I think David explains it better than I can, so I’ll refer you to his article on the vegetal flavor spectrum for better reading:

That hay-flavor in white tea can certainly be vegetal, especially if the hay you have in mind is a greener, fresher version (or like sweet grasses) rather than very very dry and near-dusty. Bai Mu Dan White Teas can feel more crisply vegetal (with citrus or apple flavors) while Silver Needles are more warm and hay-like… this is especially true if they are from Yunnan, which often gives a “linen” texture to the brew. Part of the difference between these two styles of white tea is due to the sheer amount of fuzzy bud-material in Silver Needle white tea: the little fuzzy bits on the leaves actually come off in your brew, and can help make the liquid actually feel fuzzy in your mouth. That might be why the vegetal note you’re picking up in your white tea feels more like hay (warm, cozy, sweet) and less like fresh-cut grass clippings (cool, juicy, stone-like). It’s no secret that the tongue is one of the most sensitive touch organs, and the “feel” of the tea definetly effects the flavor you taste. Because of this, I think vegetal flavor is several parts green taste, and several more parts the texture of vegetal.

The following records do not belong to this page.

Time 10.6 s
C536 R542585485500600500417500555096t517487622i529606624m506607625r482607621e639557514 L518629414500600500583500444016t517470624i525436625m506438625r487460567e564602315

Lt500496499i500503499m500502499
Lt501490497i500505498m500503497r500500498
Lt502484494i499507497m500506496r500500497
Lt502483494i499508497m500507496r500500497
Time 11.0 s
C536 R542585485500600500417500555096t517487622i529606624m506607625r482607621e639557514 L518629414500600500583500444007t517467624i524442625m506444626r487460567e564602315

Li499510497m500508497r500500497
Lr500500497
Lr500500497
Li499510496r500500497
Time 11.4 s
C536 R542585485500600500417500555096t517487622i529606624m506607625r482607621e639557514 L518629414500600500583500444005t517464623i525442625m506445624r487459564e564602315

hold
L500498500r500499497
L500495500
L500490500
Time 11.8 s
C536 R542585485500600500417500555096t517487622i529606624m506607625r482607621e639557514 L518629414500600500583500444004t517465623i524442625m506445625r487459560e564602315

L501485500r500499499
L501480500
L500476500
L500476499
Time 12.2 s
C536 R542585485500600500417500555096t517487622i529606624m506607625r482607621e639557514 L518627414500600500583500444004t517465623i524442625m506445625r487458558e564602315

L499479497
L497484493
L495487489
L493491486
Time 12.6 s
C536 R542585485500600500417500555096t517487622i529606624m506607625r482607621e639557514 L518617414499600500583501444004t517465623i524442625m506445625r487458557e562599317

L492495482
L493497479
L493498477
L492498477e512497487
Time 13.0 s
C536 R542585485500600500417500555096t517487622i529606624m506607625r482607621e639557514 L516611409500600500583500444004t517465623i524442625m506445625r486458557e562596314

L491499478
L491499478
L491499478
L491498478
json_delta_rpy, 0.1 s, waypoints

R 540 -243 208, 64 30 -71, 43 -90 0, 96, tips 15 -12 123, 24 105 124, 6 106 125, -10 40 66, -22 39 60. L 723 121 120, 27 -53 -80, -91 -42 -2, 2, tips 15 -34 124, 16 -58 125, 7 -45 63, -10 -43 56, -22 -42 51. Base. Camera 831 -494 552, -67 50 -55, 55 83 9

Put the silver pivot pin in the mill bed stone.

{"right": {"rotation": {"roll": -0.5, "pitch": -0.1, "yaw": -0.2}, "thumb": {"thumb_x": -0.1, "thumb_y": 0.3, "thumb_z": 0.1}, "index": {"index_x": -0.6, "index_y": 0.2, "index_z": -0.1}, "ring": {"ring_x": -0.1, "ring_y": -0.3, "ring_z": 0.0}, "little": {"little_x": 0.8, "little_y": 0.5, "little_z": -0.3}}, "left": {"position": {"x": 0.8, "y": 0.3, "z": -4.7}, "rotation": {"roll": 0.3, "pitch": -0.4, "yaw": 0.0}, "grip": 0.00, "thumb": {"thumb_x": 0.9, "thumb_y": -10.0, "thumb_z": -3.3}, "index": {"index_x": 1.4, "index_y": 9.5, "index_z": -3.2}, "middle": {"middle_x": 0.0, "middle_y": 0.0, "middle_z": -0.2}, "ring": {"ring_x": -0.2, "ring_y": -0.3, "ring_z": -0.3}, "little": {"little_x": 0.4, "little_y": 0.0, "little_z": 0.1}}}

Whatever triggers it for you, it’s always exciting to add new vocabulary and experiences to your tea drinking! Now that you’ve identified vegetal, I think you’ll find it will add depth to other teas you drink, both because you’ll have words to take about what you’re experiencing, and because it will reveal connections between teas you might not have thought to compare otherwise. (ie: I know green tea is vegetal, but why am I getting a vegetal note in this roasted oolong? etc etc).

Happy drinking!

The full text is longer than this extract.